6 thoughts on “CAFC Denies Joint Infringement Claim and Maps Out Infringement Avoidance Schemes

  1. 6

    Dennis — the punchline is missing at the end of the first paragraph. Let me guess: “a payee’s agent, an ATM network, and a financial institution” walk into a bar. The bartender says to the ATM network, “are you looking for work?” The ATM network says, “sure! I’d love to help you sell booze!” The financial institution says, “he can’t help you, I need him.” The payee’s agent says, “just give me a drink!”
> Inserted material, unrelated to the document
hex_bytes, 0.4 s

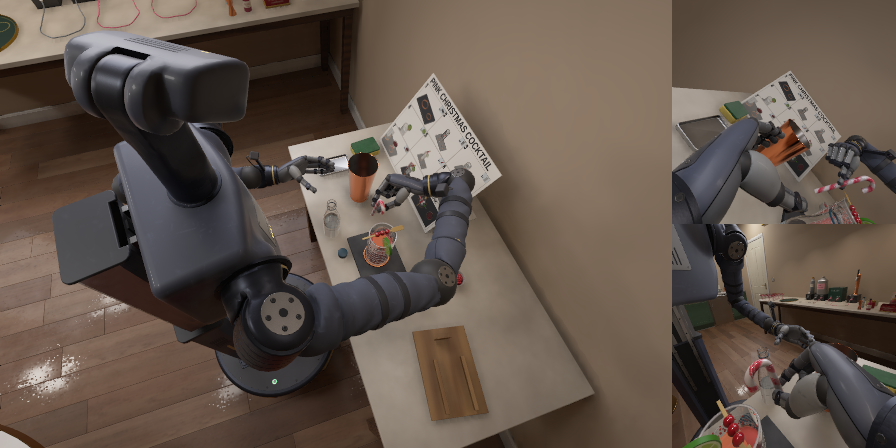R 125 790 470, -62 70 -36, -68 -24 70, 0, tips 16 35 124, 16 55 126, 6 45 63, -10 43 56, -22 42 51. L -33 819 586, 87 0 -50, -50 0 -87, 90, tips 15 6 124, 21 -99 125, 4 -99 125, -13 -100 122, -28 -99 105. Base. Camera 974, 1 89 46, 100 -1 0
    Its funny cause it’s true.

  2. 5

    Dennis, you should provide a cite for your “conspiratorial infringement” cause of action, in case a court wants to pick up on it.

  3. 4

    The statement “BMC would like to hold ATM networks liable even though their actions do not involve any novel part of BMC’s invention” appears to be irrelevant to the rationale of the actual decision. The decision did not rely on novelty, or the lack thereof, of any particular claimed step to reach its decision. While this line of reasoning may implicitly be a basis for the holding, and also has relevance to the extraterritorial infringement and patent exhaustion contexts, the CAFC did not make it explicit, which is unfortunate for courts and practitioners seeking clarity in these areas.

  4. 3

    So does this mean that a company that wants to practice a patented method could in some cases establish separate corporate subsidiaries to each perform only part of the method, having arms-length agreement between them (and with the parent?), and thereby avoid infringement? If so, this is brilliant.

  5. 2

    Who has proposed the “conspiratorial infringement” cause of action? You, Crouch? Where? Link? I think it’s absolutely terrible to propose further patent infringement liability. Things are bad enough.

  6. 1

    How does this holding impact the patent in LCA v Metabolite? The patent in that case had joint-actor claims, with some steps performed by the lab and others performed by the doctors.